Once the signature has been written, the user is allowed to inspect the signature at [0026] block 308. The user if afforded an opportunity to review his signature entry and if the user is not satisfied with the signature, he may reject it and re-enter his signature at block 304. If the user is satisfied with the signature, the signature is stored at block 310 in the memory 202. The count is incremented at block 312 and the initialization routine 300 returns to block 302 for entry of another signature or to exit the initialization routine 300.
In the present example, the user is given three opportunities to enter his signature, because a person generally does not sign exactly the same way each time. Generally, only certain characteristics are common to each signature the user writes. Therefore, it may be necessary to enter the signature more than once. As part of reading the signature at [0027] block 306, the initialization routine 300 may look for commonalities among all entries of the user's signature. For example, the first letter in the user's signature may have a particular loop, cross-stroke or other characteristic that is repeated in virtually every incarnation of the user's signature. The user may also tend to apply greater pressure and deliberation at the beginning of each signature with the end of each signature written faster and with less pressure. The initialization routine 300 may note these commonalities and make a note of this to be stored in the memory 202 that will be accessed as a characteristic to be compared with later on. The memory 202 may therefore hold not only the signature itself, but also the various characteristics of the signature including characteristics that are found to be common among each of the signatures stored in the memory 202. In addition, the initialization routine 300 may determine that a characteristic has a range of values. For example, a user may not write his signature with the same amount of pressure at a particular point each time. Therefore, for each signature entered, the initialization routine 300 may measure the amount of pressure at a particular point for each signature and determine a range of pressure measurements that the user applies at that point in each version of his signature. This may be done by taking the high and low values of the pressure measurements so that anything within the range is considered to be a match with that characteristic. Other ranges can be determined by taking the standard deviation from the average or median value, using predetermined deviations from the average or median value, etc.
In addition to storing multiple signatures, the [0028] memory 202 may also store signatures of more than one user of the wireless mobile station 10. Each user may go through the initialization routine 300 as described above, and the memory 202 may store the characteristics of each user's signature. When a particular user uses the wireless mobile station 10, he may enter an access code or identification that allows the wireless mobile station to know whose signature(s) to access. Each stored signature or set of signatures may be associated with an account number during the initialization routine 300, so that a particular signature will only work with a particular account number. This allows multiple users to each have their own associated with their own accounts.
Once the [0029] initialization routine 300 has been completed, the stored signatures are locked off and/or encrypted to all persons that may come into possession of the wireless mobile station 10. Thus, an unauthorized user may not be allowed to re-write the stored signatures and input his own in their place. The signatures may only be accessed and rewritten by entering a code, password or decryption key known only to the proper user or by erasing and reprogramming the entire memory 202 by an authorized serviceman.

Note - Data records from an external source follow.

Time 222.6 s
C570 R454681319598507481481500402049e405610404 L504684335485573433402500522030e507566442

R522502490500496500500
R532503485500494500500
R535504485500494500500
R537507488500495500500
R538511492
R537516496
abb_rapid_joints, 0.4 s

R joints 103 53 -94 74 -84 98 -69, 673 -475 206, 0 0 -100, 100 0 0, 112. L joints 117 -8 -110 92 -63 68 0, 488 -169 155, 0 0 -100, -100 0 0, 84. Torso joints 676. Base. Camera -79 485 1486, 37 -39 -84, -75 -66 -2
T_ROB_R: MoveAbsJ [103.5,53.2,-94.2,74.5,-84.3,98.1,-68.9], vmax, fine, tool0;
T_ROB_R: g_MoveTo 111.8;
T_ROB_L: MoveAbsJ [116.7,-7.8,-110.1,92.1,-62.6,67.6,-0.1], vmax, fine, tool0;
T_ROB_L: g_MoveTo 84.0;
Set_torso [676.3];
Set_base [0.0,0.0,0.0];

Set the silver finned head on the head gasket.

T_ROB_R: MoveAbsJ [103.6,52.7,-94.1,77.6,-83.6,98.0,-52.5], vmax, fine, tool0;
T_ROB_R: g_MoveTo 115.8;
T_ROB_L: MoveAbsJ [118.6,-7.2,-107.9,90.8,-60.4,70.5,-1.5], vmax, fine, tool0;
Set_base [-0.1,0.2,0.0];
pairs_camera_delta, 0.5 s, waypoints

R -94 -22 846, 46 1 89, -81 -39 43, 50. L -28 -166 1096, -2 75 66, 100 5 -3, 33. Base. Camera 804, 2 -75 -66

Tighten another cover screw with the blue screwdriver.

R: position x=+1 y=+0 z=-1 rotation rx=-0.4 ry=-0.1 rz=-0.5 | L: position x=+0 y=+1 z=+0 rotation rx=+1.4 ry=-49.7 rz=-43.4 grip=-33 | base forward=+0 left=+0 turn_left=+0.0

Referring again to FIG. 2, when a person is required to enter a signature to authorize a transaction or for any other purpose requiring an authenticated signature, the person's signature is received at [0030] block 102. FIG. 5 depicts an example of a receiving routine 400 that may be used to receive the person's signature for verification and authentication. The receiving routine 400 may be performed by the receiver 204. Upon entering his account information at a checkout terminal, such as sliding a credit card through the magnetic reader 18 or by transferring account information from the wireless mobile station 10 to the checkout terminal via the transponder 12, the wireless mobile station 10 prompts the user to enter his signature on the touchpad 14 of the wireless mobile station 10 at block 402. Alternatively, the user may be prompted to enter his signature on the touchpad 20 coupled to the transponder 12. The received signature may then be transmitted to the wireless mobile station 10, or the routine 400 may continue to analyze the received signature and determine the signature characteristics at the transponder 12 or a processor 16 coupled to the transponder 12. The characteristics may then be transmitted to the wireless mobile station 10 for comparison with the stored signature(s). Therefore, all or part of the receiving routine 400 may be performed at the wireless mobile station 10 and/or the transponder 12.
The receiving routine [0031] 400 reads and analyzes the received signature at block 404. Generally, block 404 would entail the same or a similar routine as the method described above which was used to read the signature during the initialization routine 300. For example, a mapping function may be used to identify particular points in the received signature. These may be approximately the same points that were mapped onto the stored signature, or these points may be determined based on an initial analysis of the received signature that looks for distinguishing points of reference and takes measurements of characteristics at and between these points, such as pressure, slope, size, speed, etc. At block 406, the receiving routine 400 may determine various characteristics from the signature based upon the analysis at block 404. This includes not only how the signature looks but also how it was written, including characteristics such as speed, timing and pressure information and variations thereof when writing the signature.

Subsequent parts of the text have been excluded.